As of the date of this prospectus supplement, we have sold 7,989,040 shares of our common stock at an aggregate gross offering price of $0.4192 pursuant to the Sales Agreement and the Prior Prospectus for aggregate gross sale proceeds of $3,349,104. We are filing this prospectus supplement to amend the Prior Prospectus to increase the amount we may offer and sell under the registration statement of which this prospectus supplement and the Prior Prospectus form a part following an increase in the aggregate market value of issued and outstanding shares of our common stock held by non-affiliates (our “Public Float”).
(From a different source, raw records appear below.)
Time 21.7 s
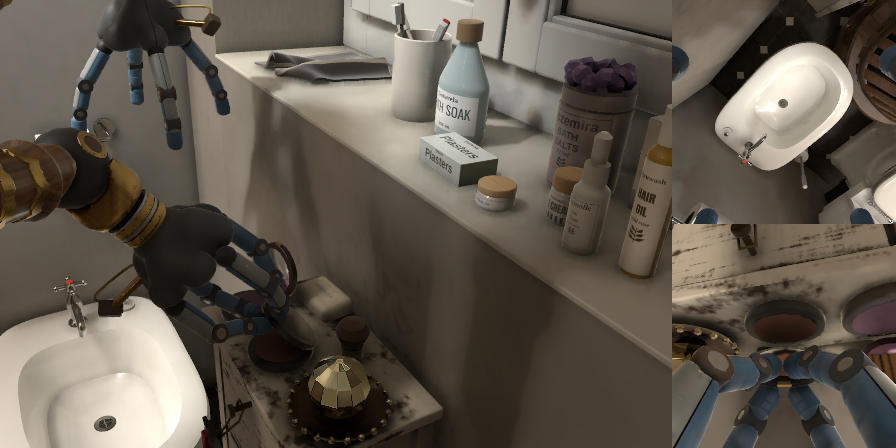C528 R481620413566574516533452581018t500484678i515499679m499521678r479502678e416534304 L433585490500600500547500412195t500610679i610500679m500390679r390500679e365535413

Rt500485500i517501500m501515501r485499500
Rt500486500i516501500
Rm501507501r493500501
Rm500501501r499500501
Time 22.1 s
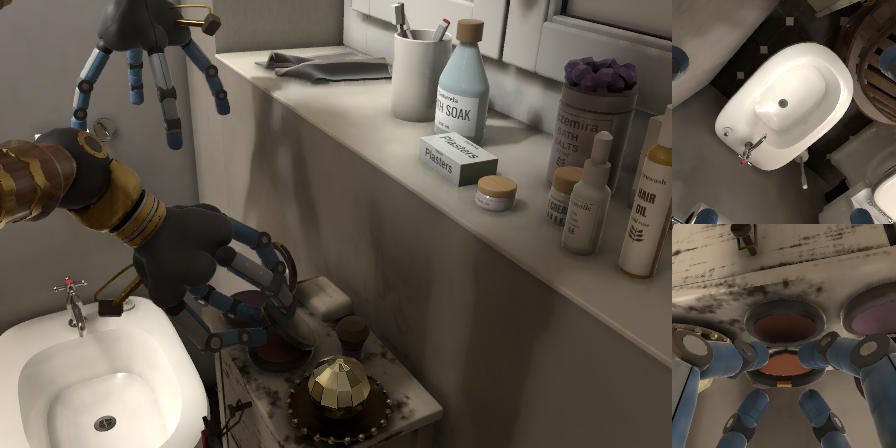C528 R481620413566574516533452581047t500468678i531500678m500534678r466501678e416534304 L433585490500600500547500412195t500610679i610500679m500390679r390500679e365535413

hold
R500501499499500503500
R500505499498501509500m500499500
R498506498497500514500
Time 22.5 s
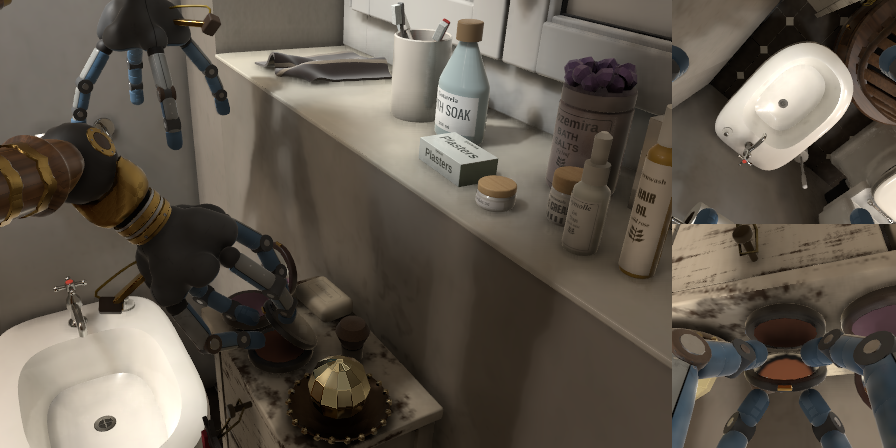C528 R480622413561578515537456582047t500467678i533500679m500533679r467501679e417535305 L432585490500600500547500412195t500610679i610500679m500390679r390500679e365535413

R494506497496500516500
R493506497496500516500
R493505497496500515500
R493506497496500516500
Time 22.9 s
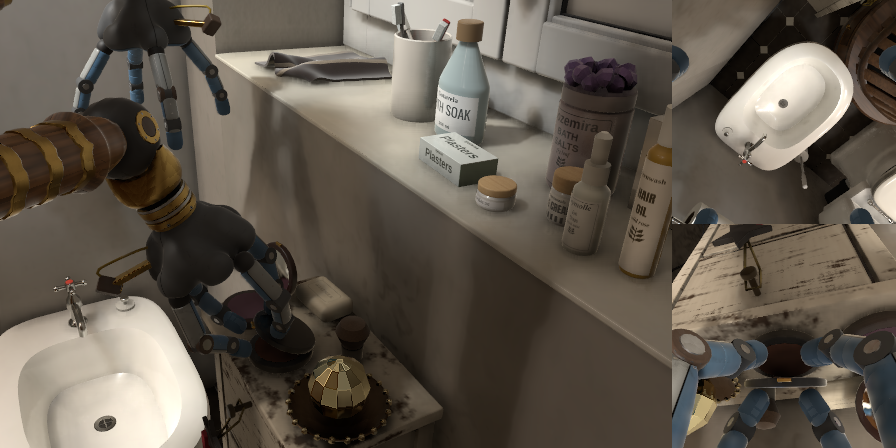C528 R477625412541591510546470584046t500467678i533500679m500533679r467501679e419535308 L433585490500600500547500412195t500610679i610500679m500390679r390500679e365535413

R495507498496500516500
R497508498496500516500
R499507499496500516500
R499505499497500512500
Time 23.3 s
Pursuant to General Instruction I.B.6 of Form S-3, in no event may we sell, pursuant to the registration statement of which this prospectus supplement and the Prior Prospectus form a part, securities in a public primary offering with a value exceeding one-third of our Public Float in any 12-month period, so long as our Public Float remains below $75,000,000. Our Public Float as of May 22, 2025 was $31,403,731, based on 13,536,091 shares of our common stock issued and outstanding and held by non-affiliates on May 22, 2025, and a price per share of $2.32 as of March 24, 2025, which is a date within 60 days prior to the filing date of this prospectus supplement. As of the date hereof, we have sold securities with an aggregate market value of $7,452,396 pursuant to General Instruction I.B.6 of Form S-3 during the prior 12-month period that ends on and includes the date hereof.
As a result of the limitations of General Instruction I.B.6 of Form S-3, and in accordance with the terms of the Sales Agreement, we may currently offer and sell additional shares of our common stock having an aggregate offering price of up to $3,015,515 from time to time through Roth as sales agent. If our Public Float increases such that we may sell a greater amount of shares of our common stock under the Sales Agreement and the registration statement of which this prospectus supplement and the Prior Prospectus form a part, we will file another prospectus supplement prior to making such sales.
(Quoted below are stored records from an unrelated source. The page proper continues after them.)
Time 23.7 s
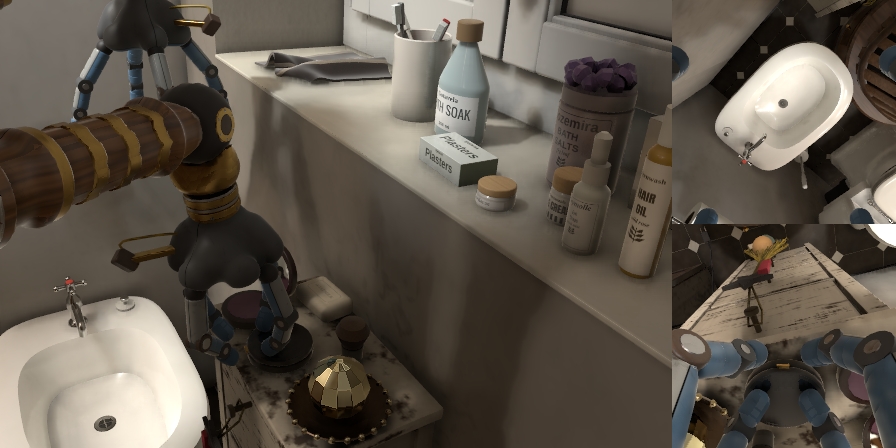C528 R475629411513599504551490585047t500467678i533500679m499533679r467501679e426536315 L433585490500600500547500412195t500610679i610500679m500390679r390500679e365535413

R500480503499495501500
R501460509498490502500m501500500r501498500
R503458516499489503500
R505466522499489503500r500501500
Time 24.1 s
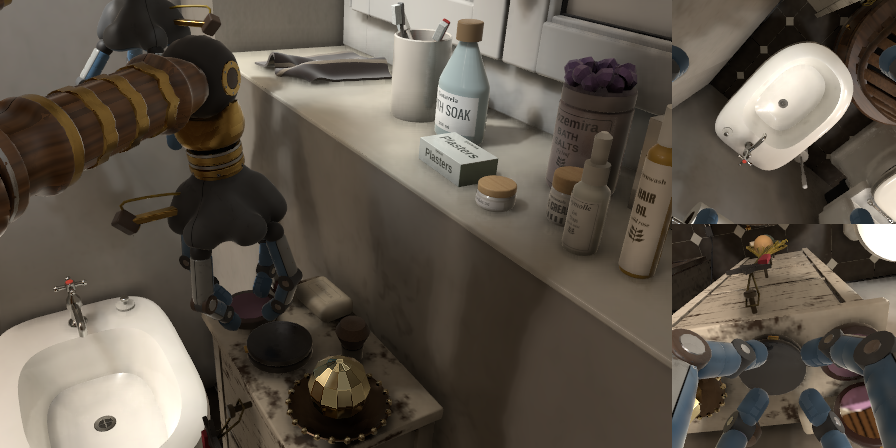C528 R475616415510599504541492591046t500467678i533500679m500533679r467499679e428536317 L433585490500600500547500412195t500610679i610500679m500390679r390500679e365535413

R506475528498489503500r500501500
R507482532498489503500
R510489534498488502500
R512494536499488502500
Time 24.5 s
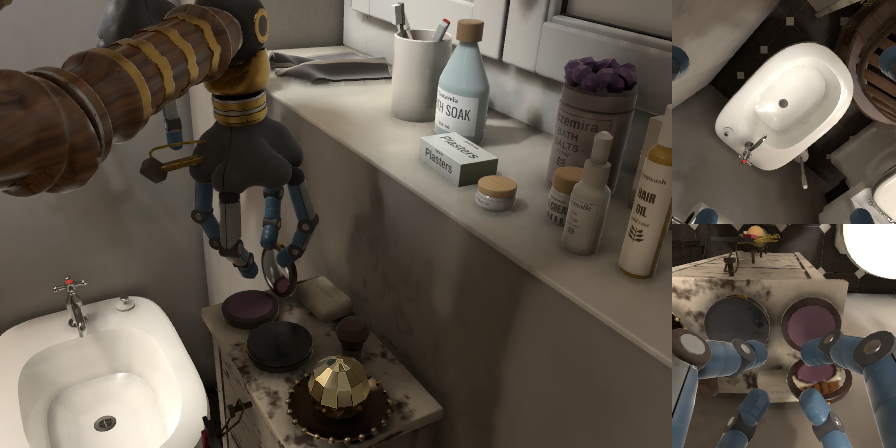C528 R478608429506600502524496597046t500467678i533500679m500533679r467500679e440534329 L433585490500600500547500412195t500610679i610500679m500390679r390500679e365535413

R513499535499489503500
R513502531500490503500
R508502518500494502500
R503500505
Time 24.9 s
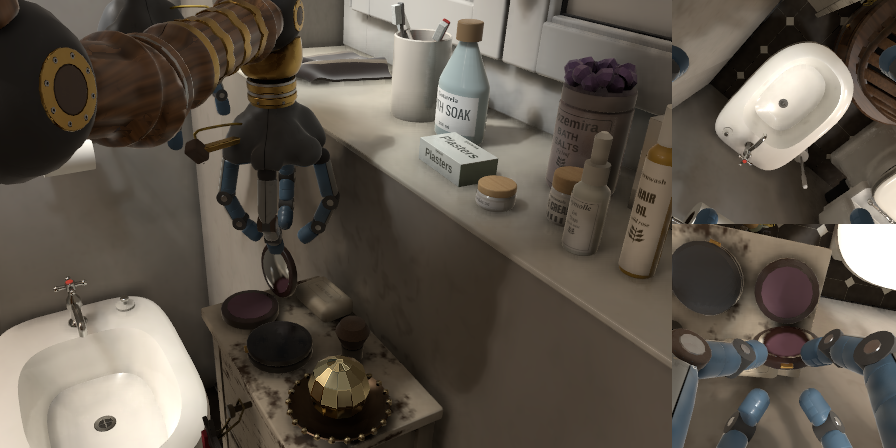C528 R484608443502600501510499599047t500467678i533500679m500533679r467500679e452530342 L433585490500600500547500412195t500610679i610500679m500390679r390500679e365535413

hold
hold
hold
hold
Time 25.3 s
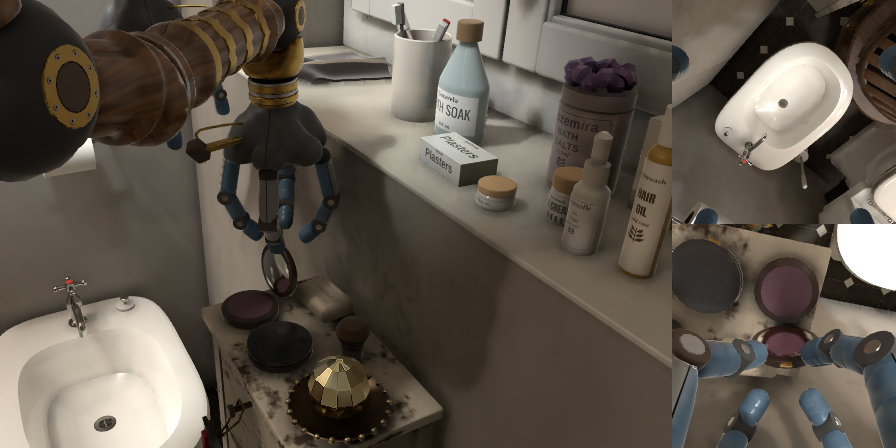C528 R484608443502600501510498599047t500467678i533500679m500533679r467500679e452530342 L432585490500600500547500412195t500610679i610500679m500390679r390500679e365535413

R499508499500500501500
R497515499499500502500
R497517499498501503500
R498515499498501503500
Our common stock is listed on The Nasdaq Capital Market under the symbol “APVO.” The last reported sale price of our common stock on May 22, 2025, was $0.30 per share.
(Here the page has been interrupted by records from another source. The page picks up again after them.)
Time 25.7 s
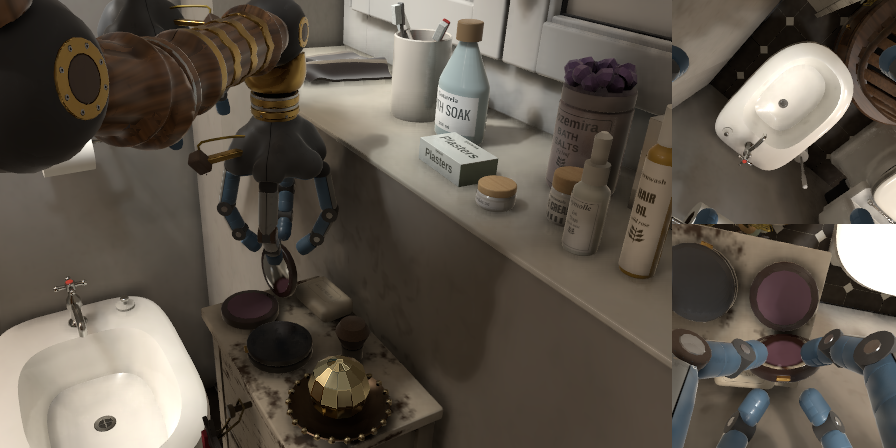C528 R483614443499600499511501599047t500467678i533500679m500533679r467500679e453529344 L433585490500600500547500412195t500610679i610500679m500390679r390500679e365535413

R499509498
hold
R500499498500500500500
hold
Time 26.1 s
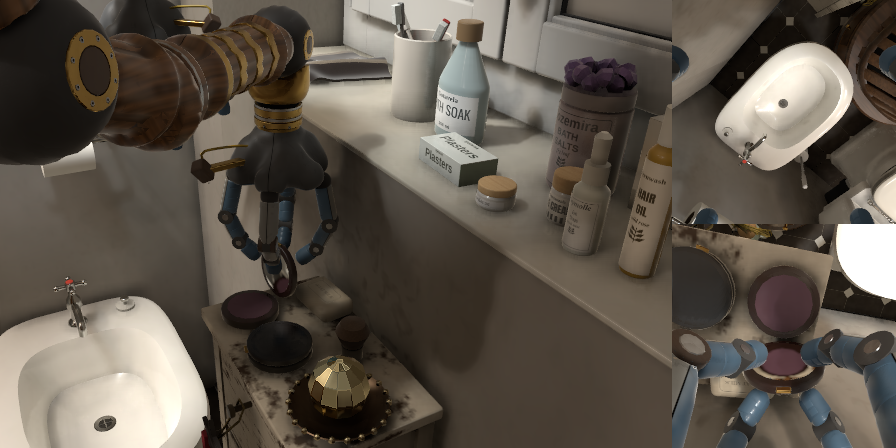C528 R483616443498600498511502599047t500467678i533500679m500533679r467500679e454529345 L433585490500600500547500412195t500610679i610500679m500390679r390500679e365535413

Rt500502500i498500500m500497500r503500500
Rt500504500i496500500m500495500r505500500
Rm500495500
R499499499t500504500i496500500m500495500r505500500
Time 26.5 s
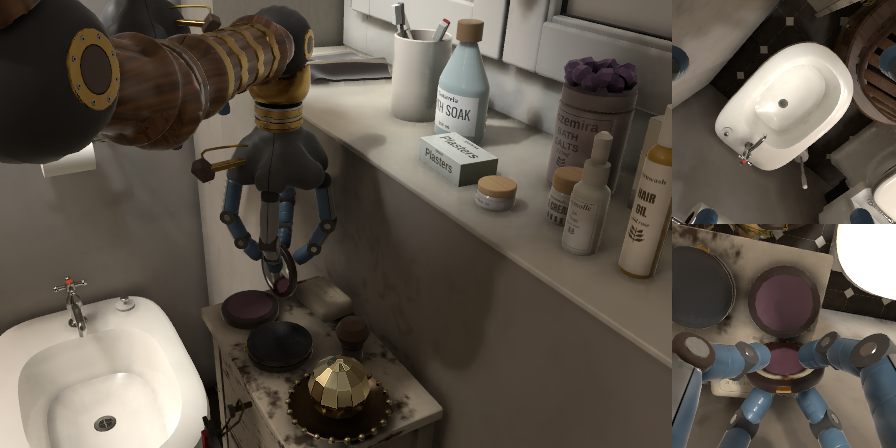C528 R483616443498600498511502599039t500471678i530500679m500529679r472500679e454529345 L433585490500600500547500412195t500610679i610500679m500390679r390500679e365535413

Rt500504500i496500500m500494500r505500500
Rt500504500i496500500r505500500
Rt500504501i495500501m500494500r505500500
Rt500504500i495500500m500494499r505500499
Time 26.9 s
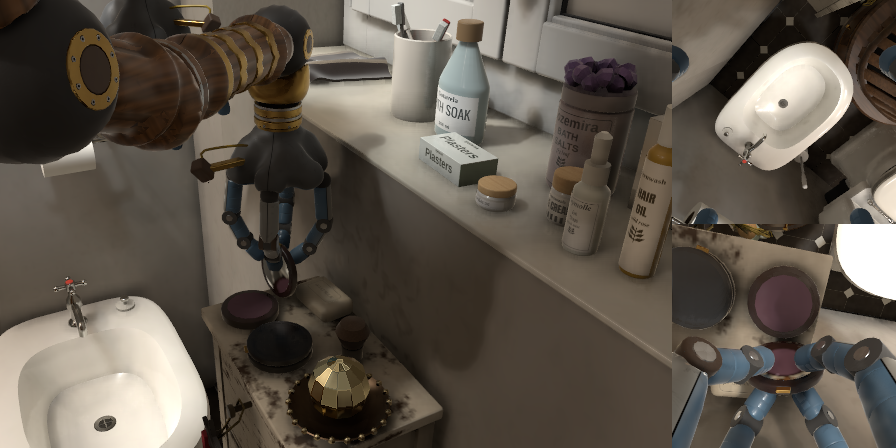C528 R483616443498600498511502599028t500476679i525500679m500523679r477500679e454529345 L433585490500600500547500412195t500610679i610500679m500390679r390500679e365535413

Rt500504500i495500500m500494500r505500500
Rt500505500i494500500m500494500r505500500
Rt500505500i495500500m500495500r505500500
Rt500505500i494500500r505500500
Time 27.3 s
Investing in our securities involves risks. See “Risk Factors” on page S-7 of the Original Prospectus, and in the filings with the Securities and Exchange Commission that are incorporated by reference into the Prior Prospectus and this prospectus supplement, for certain risks you should consider. You should read all the information set forth in this prospectus supplement and the Prior Prospectus, as well as the documents incorporated by reference herein and the Prior Prospectus, carefully before you make your investment decision.
Neither the Securities and Exchange Commission nor any state securities commission has approved or disapproved of these securities or determined if the Prior Prospectus, this prospectus supplement or the accompanying prospectus are truthful or complete. Any representation to the contrary is a criminal offense.